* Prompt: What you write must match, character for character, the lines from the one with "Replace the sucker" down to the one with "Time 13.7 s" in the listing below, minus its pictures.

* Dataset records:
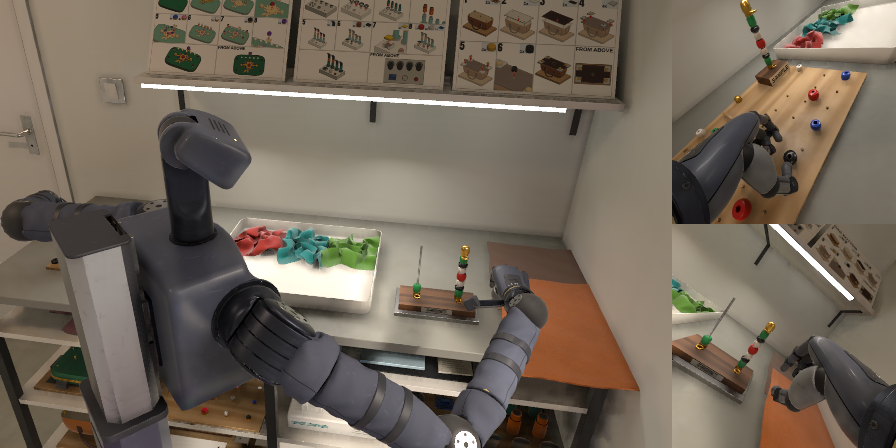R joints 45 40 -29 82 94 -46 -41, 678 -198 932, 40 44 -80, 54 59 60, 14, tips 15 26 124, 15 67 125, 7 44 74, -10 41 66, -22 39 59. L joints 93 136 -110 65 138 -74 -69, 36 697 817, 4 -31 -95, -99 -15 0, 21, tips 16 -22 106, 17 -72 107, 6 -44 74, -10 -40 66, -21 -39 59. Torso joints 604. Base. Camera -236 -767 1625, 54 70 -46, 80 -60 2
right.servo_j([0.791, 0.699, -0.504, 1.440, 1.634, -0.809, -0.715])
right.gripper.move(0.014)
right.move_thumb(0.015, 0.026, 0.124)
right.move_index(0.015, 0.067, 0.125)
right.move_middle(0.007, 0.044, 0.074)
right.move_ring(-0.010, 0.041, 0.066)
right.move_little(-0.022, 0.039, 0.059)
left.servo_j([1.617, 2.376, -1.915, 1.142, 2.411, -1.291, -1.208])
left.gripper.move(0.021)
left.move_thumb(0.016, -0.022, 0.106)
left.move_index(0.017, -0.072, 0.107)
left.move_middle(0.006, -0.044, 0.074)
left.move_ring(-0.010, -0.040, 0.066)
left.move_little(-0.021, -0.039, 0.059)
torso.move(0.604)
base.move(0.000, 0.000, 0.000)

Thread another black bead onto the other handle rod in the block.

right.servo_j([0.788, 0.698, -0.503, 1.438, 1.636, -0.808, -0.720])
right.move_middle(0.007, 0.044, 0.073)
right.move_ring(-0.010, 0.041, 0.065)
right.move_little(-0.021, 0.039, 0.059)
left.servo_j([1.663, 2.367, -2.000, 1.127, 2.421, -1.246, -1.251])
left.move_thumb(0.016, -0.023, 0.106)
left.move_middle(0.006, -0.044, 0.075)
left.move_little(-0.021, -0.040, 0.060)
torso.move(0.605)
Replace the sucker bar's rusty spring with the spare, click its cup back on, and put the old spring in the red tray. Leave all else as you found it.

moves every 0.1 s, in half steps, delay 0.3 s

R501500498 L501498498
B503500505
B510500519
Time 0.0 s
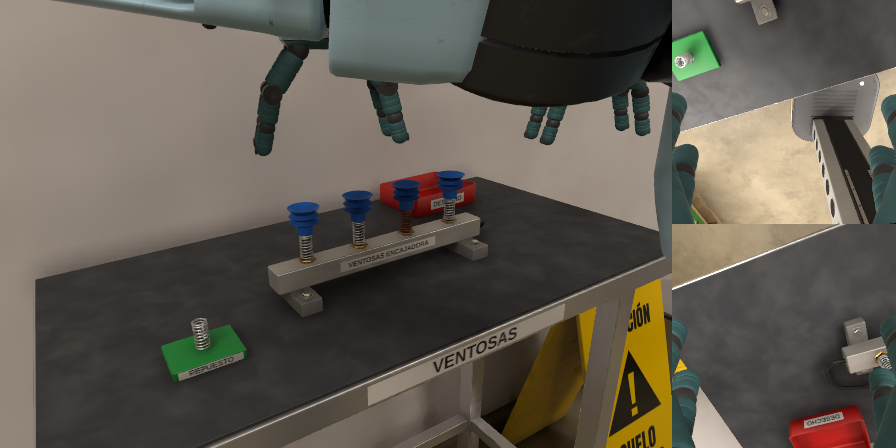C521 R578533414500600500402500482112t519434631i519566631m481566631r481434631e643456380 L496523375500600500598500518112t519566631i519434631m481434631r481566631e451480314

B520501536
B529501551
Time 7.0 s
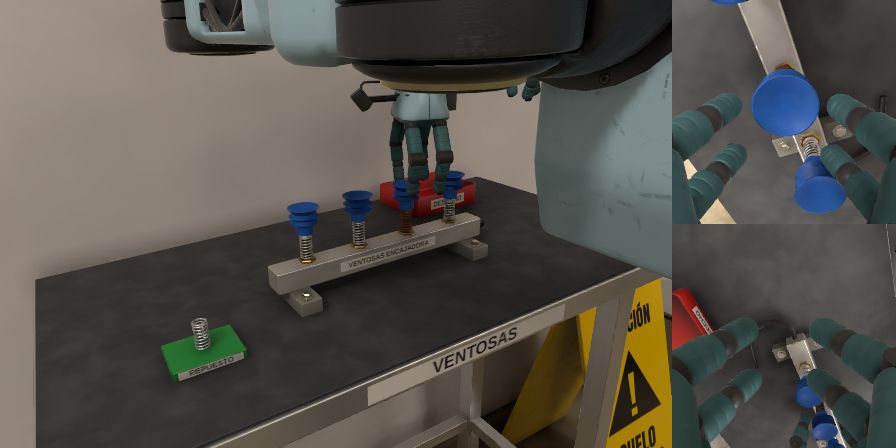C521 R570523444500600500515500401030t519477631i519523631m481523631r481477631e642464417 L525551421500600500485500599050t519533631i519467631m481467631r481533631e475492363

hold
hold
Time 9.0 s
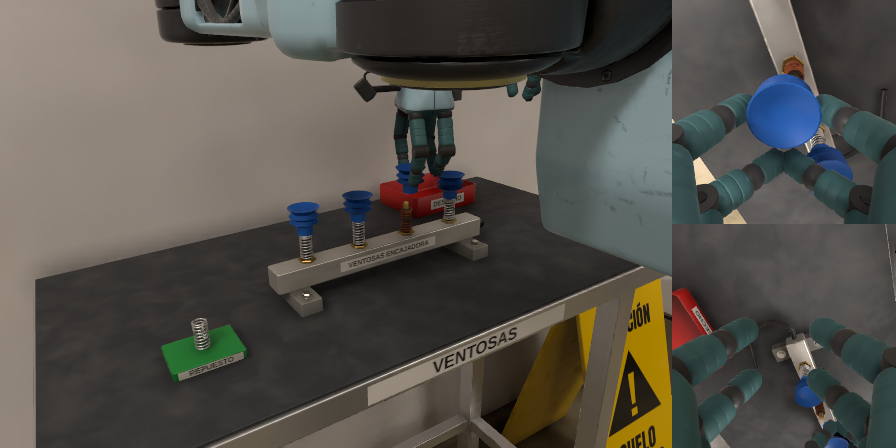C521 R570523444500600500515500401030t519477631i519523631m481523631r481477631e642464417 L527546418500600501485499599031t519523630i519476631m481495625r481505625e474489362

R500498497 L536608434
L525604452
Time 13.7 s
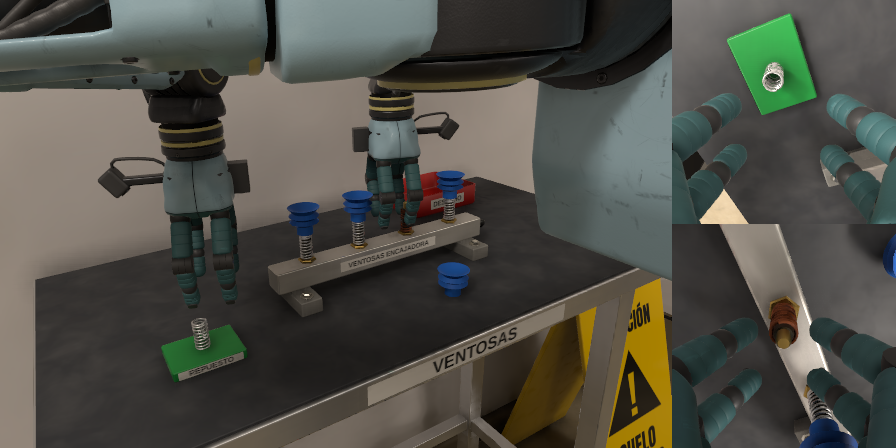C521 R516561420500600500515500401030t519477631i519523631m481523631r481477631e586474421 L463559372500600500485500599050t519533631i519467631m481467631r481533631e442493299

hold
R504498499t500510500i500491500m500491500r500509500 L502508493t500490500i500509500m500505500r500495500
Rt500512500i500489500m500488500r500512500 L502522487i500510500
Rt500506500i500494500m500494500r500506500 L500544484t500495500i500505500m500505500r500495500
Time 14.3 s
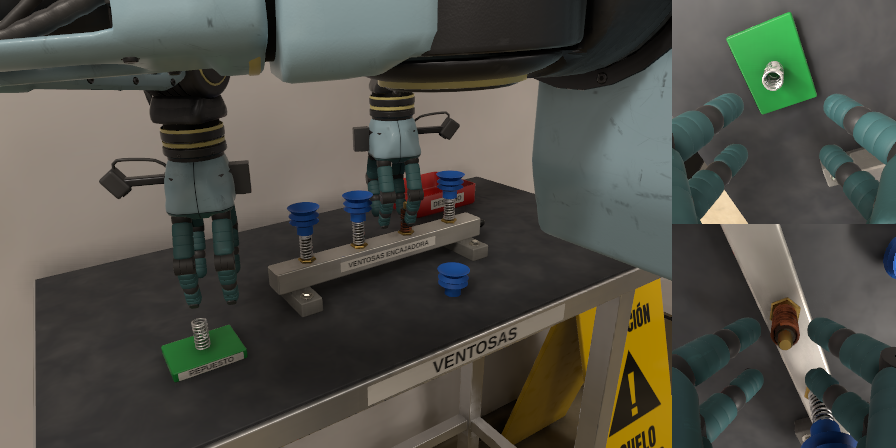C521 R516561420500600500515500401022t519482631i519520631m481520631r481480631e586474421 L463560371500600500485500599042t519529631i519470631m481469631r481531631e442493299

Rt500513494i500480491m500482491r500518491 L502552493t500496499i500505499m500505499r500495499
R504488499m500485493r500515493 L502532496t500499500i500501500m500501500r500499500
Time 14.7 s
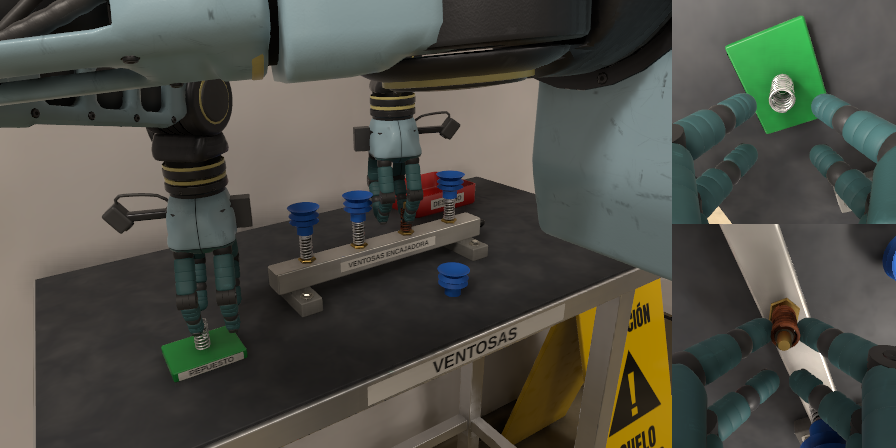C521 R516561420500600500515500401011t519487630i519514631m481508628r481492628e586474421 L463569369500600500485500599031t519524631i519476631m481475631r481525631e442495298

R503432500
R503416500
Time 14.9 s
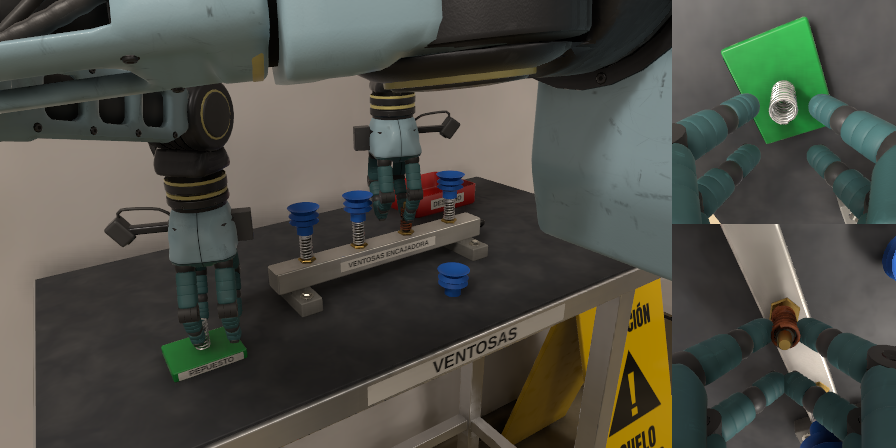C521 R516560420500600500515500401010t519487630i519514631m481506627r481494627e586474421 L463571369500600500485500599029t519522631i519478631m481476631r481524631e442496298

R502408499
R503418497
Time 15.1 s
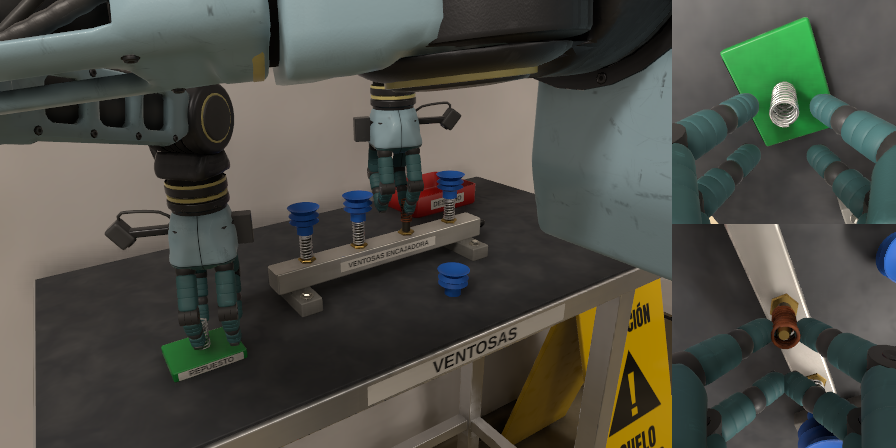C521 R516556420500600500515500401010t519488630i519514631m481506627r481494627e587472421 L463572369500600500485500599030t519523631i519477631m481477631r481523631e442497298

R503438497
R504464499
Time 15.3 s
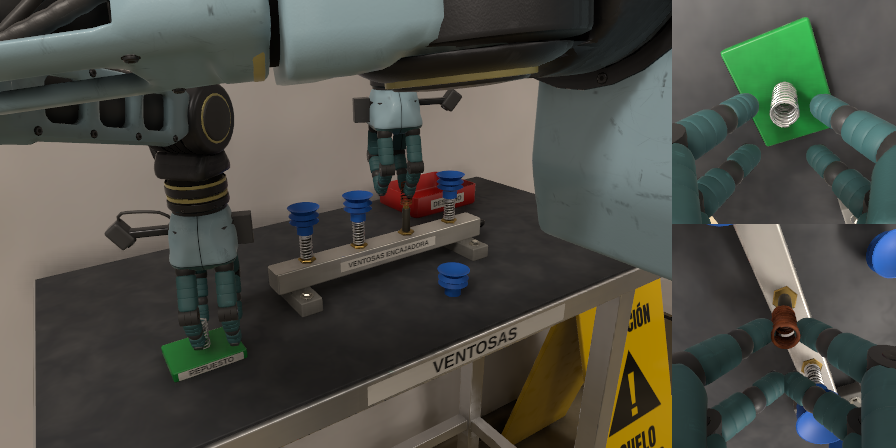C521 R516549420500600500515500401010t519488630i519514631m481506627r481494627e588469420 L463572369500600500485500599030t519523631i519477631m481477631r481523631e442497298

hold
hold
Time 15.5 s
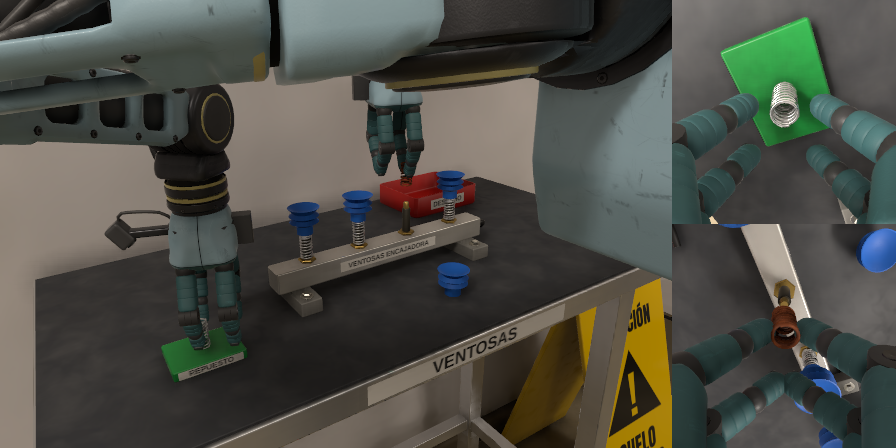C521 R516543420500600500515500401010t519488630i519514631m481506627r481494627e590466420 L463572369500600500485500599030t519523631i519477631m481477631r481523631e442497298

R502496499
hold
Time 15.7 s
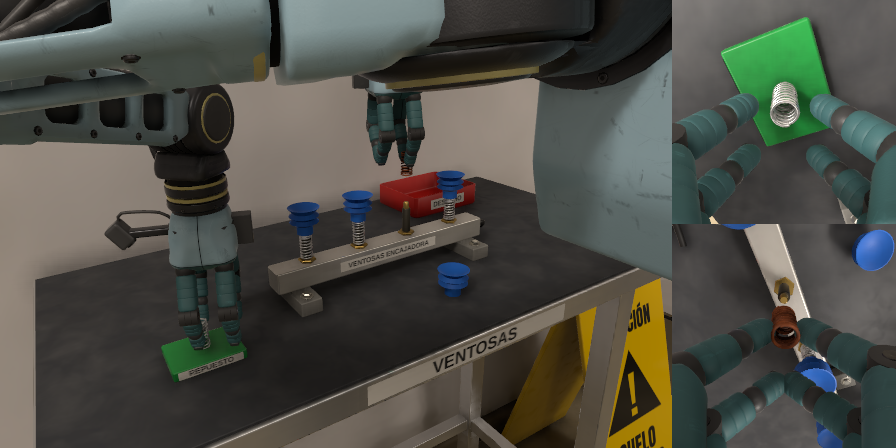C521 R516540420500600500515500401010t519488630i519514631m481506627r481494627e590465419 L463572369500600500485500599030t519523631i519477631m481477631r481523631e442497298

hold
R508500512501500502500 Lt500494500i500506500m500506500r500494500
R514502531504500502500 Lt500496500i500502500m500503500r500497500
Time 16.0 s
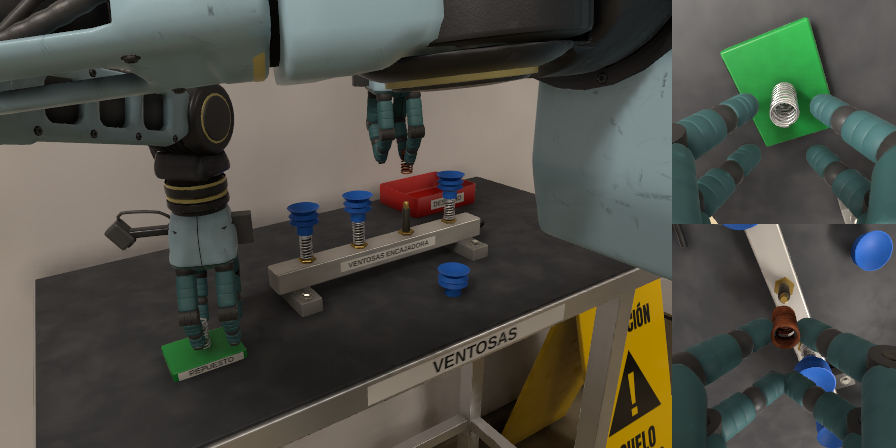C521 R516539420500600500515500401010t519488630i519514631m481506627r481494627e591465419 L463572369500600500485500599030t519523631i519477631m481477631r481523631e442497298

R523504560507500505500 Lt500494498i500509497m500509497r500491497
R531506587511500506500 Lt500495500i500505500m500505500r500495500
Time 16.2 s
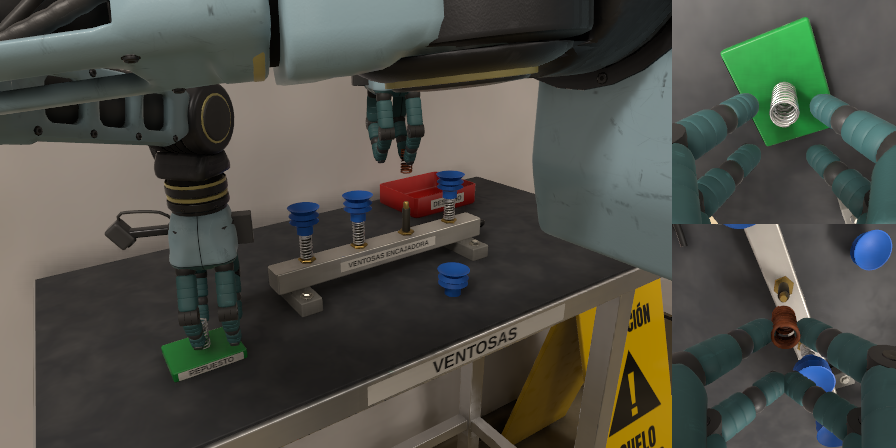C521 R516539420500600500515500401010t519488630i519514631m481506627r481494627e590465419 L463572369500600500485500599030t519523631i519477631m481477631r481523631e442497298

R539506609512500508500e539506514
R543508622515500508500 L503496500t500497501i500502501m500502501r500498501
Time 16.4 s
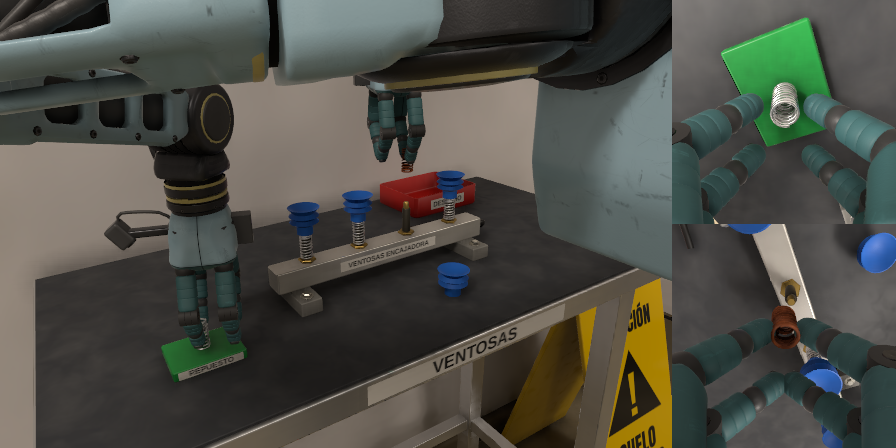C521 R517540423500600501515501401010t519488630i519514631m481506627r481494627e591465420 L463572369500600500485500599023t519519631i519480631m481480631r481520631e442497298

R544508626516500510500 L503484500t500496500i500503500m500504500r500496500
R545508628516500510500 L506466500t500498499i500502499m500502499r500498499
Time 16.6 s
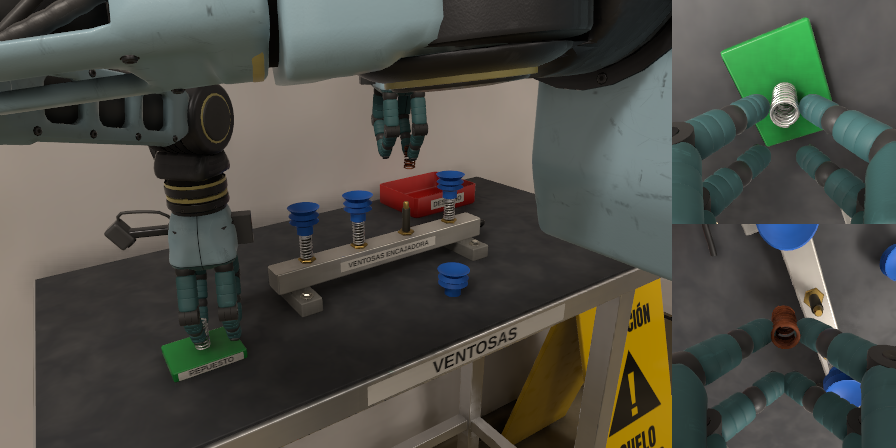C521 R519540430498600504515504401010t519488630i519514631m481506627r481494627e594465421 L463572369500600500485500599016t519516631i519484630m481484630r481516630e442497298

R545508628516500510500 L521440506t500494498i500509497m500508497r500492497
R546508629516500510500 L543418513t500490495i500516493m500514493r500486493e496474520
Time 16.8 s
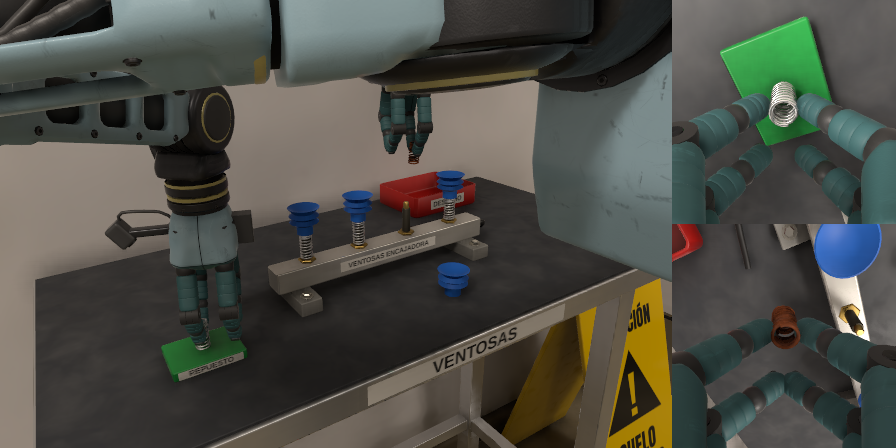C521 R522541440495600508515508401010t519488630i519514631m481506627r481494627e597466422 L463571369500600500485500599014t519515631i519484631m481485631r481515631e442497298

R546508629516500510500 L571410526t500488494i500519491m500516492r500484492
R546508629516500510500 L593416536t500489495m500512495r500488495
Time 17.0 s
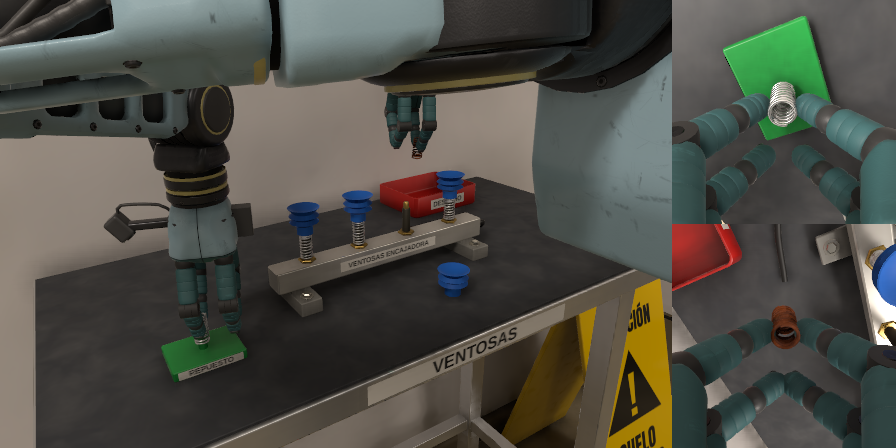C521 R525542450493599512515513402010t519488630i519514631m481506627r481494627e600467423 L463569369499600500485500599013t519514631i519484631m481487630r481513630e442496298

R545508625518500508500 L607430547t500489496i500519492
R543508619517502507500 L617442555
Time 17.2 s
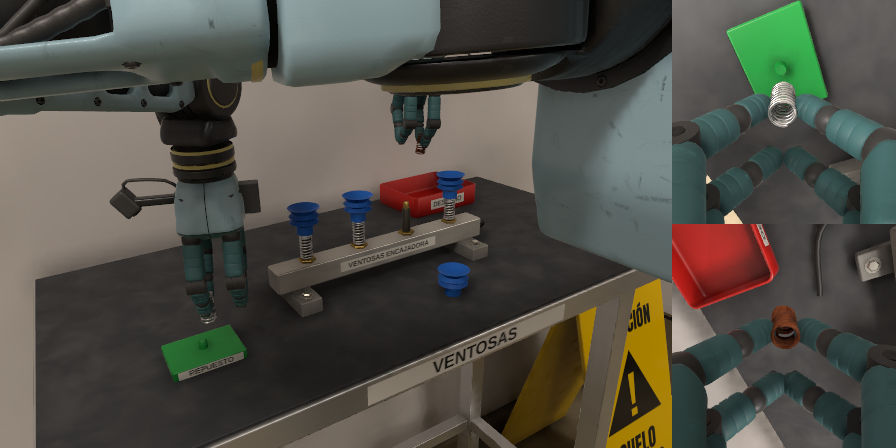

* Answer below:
Replace the sucker bar's rusty spring with the spare, click its cup back on, and put the old spring in the red tray. Leave all else as you found it.

moves every 0.1 s, in half steps, delay 0.3 s

R501500498 L501498498
B503500505
B510500519
Time 0.0 s
C521 R578533414500600500402500482112t519434631i519566631m481566631r481434631e643456380 L496523375500600500598500518112t519566631i519434631m481434631r481566631e451480314

B520501536
B529501551
Time 7.0 s
C521 R570523444500600500515500401030t519477631i519523631m481523631r481477631e642464417 L525551421500600500485500599050t519533631i519467631m481467631r481533631e475492363

hold
hold
Time 9.0 s
C521 R570523444500600500515500401030t519477631i519523631m481523631r481477631e642464417 L527546418500600501485499599031t519523630i519476631m481495625r481505625e474489362

R500498497 L536608434
L525604452
Time 13.7 s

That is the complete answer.